"I'm forever pinning recipes...." (sung to "I'm forever blowing bubbles"). And it's true. The last thing I do at night, before I turn off the computer is check Pinterest for recipes. I have to admit that about 80% of recipes I see are related to S'mores, peanut butter and chocolate or brownies in some way but the odd one comes up that makes my mouth water and I can think of nothing else until I make it. Lemons and blueberries was the case this time.
This was the culprit. A Lemon-Blueberry Yoghurt Loaf by Sweet Pea's Kitchen. The recipe is adapted from a Barefoot Contessa (Ina Garten) recipe. I just love cakes made with yoghurt. The cake is more dense without being rich and not so sweet. This recipe didn't disappoint. I made them in individual cupcake wrappers as they're easier for little fingers and my portion control. I can also pop them in the freezer easily too.
The cake is your typical cake recipe but what's special about these is that after baking, they are brushed with a lemon sugar syrup a couple of times, adding to the lemon flavour and then topped with a lemon drizzle icing.
Even on their own, without the blueberries, I think they'd be nice.
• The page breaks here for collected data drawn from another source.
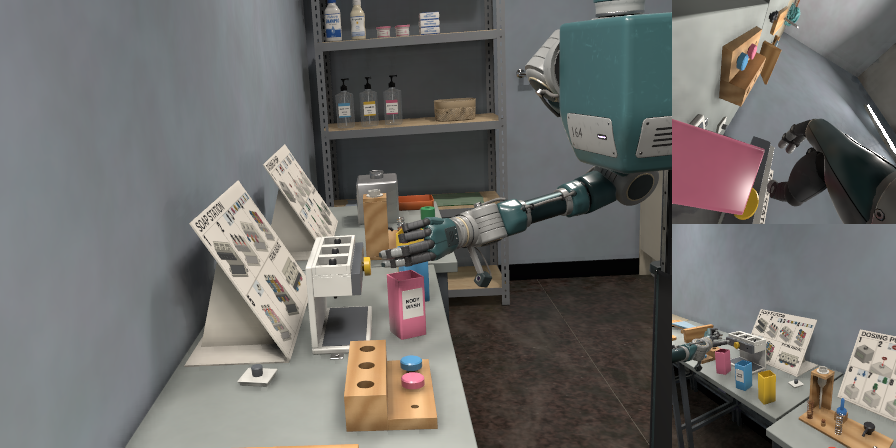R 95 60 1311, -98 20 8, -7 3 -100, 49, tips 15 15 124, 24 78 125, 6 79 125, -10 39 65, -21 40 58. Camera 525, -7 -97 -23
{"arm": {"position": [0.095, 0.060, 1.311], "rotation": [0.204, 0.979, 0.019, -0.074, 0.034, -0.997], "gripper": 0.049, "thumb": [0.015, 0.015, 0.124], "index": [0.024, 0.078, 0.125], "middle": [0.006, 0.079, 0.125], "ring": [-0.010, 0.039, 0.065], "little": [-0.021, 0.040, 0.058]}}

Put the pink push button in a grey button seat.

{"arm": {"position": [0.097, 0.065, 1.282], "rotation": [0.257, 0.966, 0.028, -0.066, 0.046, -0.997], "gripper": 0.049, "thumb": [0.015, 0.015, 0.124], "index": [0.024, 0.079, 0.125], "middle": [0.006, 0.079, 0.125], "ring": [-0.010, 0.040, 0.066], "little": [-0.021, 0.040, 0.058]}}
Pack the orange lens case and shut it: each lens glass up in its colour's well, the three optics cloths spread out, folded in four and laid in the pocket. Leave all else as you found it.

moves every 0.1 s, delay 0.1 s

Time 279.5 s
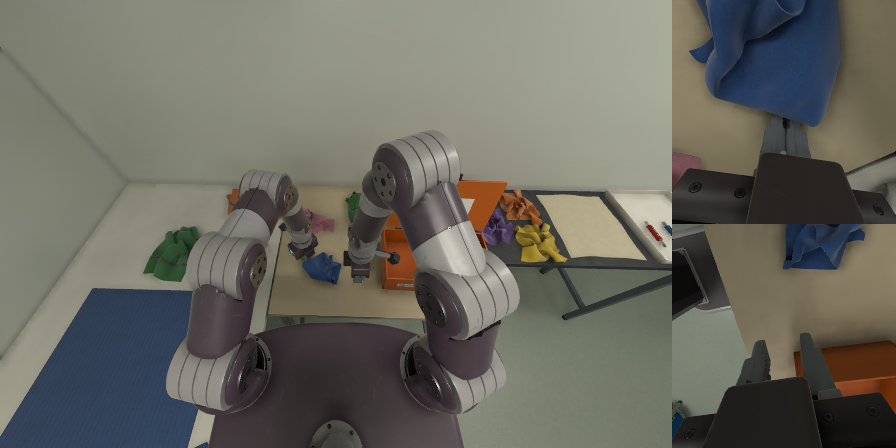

This one's a keeper and now I'm already thinking about all of the different flavour combinations I could come up with.
Lemon & Blueberry Yoghurt Cakes
(from Sweet Pea Kitchen's Lemon-Blueberry Yoghurt Loaf recipe)
For the Loaf:
- 1 1/2 cups + 1 tablespoon plain flour, divided
- 2 teaspoons baking powder
- 1/2 teaspoon kosher salt
- 1 cup plain whole-milk yogurt
- 1 cup sugar
- 3 large eggs
- 2 teaspoons grated lemon zest (approximately 2 lemons)
- 1/2 teaspoon pure vanilla extract
- 1/2 cup vegetable oil
- 1 1/2 cups blueberries, fresh or frozen, thawed and rinsed
For the Lemon Syrup:
- 1/3 cup freshly squeezed lemon juice
- 1/3 cup sugar
For the Lemon Glaze:
- 1 cup icing sugar, sifted
- 2 to 3 tablespoons fresh lemon juice
- Preheat the oven to 170 deg C (350 deg F). Line a texas muffin pan with cupcake papers.
- In a medium bowl, sift together flour, baking powder and salt; set aside.
- In a large bowl, whisk together the yogurt, sugar, eggs, lemon zest, vanilla and oil. Slowly whisk the dry ingredients into the wet ingredients. In a separate bowl, mix the blueberries with the remaining tablespoon of flour, and fold them very gently into the batter.
- Pour the batter into the prepared pan and bake 25 to 30 minutes. Let cool in the pans for 10 minutes.
- While the loaf is cooling, make the lemon syrup in a small saucepan over medium heat. Stir together the lemon juice and sugar until the sugar is completely dissolved. Once dissolved, continue to cook for 3 more minutes. Remove from the heat; set aside.
- Use a toothpick to poke holes in the tops of the warm cakes. Brush the top with the lemon syrup. Let the syrup soak into the cake and brush again. Let the cake cool completely.
- To make the lemon glaze, in a small bowl, whisk together the icing sugar and 2-3 tablespoons of the lemon juice. The mixture should be thick but pourable. Add up to another tablespoon of lemon juice if the mixture is too stiff. Pour the lemon glaze over the top of each cake. Let the lemon glaze harden, about 15 minutes, before serving.